Macros are essentially functions whose domain and range is source code. In CL they are quite literally this: a macro is implemented by a function whose argument is source code (and an environment object) and which returns other source code. I think that in elisp the implementation is a little less explicit.

As such macros get expanded (which, in CL, means that the function implementing the macro is called) at least once during evaluation of code, in order that they can return their expansion. They may be expanded exactly once (and, in terms of efficiency, this would clearly be ideal), or more than once, but they are expanded at least once. That's the only guarantee you have in general.

For an interactive interpreter it would obviously be nice if macros get expanded every time either code referring to the macro is changed or when the macro itself is changed.
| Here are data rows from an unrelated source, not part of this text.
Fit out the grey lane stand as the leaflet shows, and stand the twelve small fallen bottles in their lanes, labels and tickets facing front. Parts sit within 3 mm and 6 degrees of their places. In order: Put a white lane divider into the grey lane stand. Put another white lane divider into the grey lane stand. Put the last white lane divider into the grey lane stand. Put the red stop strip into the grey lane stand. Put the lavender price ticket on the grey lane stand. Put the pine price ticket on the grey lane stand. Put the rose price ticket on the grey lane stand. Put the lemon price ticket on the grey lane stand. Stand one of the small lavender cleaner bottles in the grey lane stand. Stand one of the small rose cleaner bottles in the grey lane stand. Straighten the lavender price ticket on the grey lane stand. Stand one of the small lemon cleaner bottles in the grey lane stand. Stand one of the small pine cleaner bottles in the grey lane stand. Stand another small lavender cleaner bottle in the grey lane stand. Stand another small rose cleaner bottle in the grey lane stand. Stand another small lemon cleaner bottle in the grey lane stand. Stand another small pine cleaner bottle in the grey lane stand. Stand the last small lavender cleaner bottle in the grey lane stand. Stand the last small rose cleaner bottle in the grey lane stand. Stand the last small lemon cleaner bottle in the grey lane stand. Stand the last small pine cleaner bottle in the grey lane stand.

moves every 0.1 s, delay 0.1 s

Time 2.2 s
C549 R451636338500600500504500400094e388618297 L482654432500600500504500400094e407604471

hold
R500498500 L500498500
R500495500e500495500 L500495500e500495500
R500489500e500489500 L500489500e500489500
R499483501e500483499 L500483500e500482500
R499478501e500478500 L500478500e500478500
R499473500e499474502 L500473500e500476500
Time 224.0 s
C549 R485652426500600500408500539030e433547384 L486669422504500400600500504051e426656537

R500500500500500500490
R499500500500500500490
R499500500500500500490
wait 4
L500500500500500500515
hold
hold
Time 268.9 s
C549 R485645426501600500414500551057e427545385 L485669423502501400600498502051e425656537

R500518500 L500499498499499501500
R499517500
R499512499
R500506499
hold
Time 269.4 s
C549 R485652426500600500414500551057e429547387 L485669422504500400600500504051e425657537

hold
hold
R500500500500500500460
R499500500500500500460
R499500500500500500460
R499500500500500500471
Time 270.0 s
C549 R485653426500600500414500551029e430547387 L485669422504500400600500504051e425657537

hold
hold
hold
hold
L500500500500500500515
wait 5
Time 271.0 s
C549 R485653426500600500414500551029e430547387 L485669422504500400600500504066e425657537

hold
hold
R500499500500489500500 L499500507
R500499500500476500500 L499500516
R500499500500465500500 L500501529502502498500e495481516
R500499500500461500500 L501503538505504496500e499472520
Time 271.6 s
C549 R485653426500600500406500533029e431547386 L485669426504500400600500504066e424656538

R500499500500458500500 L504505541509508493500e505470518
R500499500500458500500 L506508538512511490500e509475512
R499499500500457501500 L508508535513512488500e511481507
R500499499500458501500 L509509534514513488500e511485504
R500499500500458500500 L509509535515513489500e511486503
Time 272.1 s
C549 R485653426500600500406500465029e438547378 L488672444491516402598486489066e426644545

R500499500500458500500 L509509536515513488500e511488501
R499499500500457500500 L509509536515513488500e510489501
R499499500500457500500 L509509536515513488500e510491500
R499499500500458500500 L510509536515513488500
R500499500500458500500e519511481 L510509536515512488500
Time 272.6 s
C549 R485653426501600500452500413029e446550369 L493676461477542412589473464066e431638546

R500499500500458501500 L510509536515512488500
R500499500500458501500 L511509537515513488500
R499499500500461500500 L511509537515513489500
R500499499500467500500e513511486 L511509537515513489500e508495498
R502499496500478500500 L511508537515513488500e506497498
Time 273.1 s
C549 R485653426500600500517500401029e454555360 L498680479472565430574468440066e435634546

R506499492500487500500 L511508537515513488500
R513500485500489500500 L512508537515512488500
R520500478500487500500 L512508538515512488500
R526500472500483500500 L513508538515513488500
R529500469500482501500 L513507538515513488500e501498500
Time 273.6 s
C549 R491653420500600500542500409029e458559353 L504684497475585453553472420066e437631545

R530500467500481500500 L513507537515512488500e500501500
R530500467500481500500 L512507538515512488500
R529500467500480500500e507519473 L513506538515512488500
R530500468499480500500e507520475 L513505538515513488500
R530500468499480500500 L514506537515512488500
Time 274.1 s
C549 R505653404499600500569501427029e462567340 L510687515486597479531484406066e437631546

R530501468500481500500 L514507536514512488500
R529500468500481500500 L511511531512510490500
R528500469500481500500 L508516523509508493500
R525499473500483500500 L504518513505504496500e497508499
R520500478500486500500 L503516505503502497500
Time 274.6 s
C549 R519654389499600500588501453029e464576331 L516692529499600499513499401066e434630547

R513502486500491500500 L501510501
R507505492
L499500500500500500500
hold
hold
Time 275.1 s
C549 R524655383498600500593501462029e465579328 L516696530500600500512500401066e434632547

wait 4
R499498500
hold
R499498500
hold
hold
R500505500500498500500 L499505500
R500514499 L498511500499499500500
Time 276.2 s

That can be achieved by expanding macros as part of the interpreter, again at least once.

What you are seeing is that the elisp interpreter expands macros exactly once in some cases.

In the case of compiled implementations, evaluation is a two-stage process after source code is read: source code is turned into some compiled representation at compile time, and that compiled representation is executed at run time. Macro expansion will happen during the compilation, not the execution.

CL enforces this in fact: minimal compilation is defined, in part, so that

All macro and symbol macro calls appearing in the source code being compiled are expanded at compile time in such a way that they will not be expanded again at run time.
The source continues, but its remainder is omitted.